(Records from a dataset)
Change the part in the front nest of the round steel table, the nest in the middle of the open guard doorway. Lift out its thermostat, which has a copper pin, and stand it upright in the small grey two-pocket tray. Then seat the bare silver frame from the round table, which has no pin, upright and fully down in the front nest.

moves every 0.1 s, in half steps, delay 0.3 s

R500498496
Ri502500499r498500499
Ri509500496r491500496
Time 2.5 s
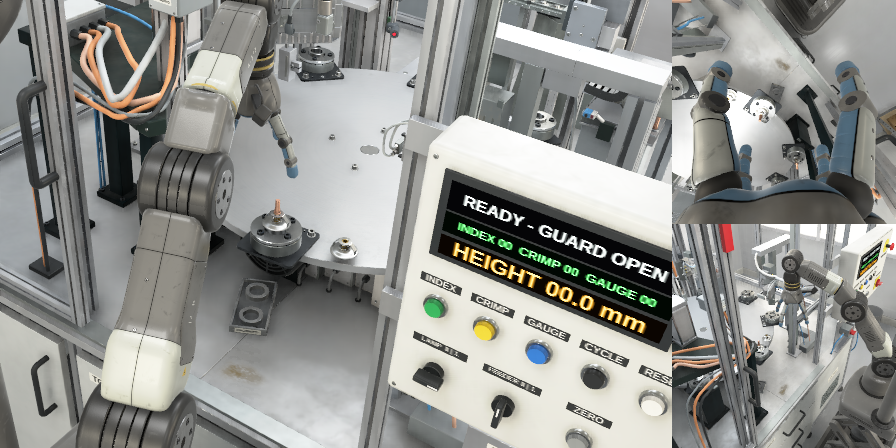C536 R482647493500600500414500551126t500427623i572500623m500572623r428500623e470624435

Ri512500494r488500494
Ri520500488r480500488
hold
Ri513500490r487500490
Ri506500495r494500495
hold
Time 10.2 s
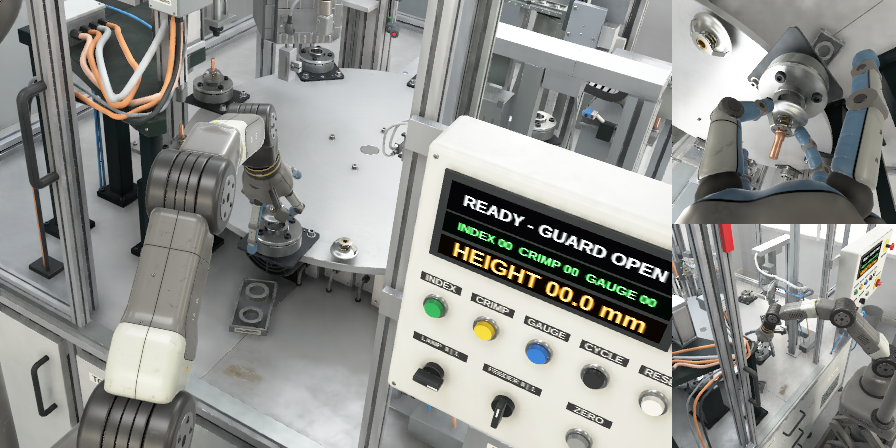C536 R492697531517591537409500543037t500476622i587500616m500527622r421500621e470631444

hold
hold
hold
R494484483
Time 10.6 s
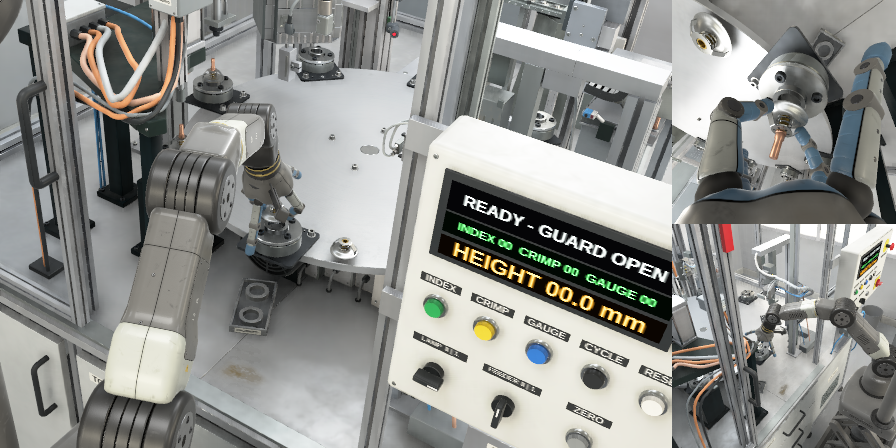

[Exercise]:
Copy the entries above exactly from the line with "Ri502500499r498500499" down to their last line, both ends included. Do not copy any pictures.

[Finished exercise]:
Ri502500499r498500499
Ri509500496r491500496
Time 2.5 s
C536 R482647493500600500414500551126t500427623i572500623m500572623r428500623e470624435

Ri512500494r488500494
Ri520500488r480500488
hold
Ri513500490r487500490
Ri506500495r494500495
hold
Time 10.2 s
C536 R492697531517591537409500543037t500476622i587500616m500527622r421500621e470631444

hold
hold
hold
R494484483
Time 10.6 s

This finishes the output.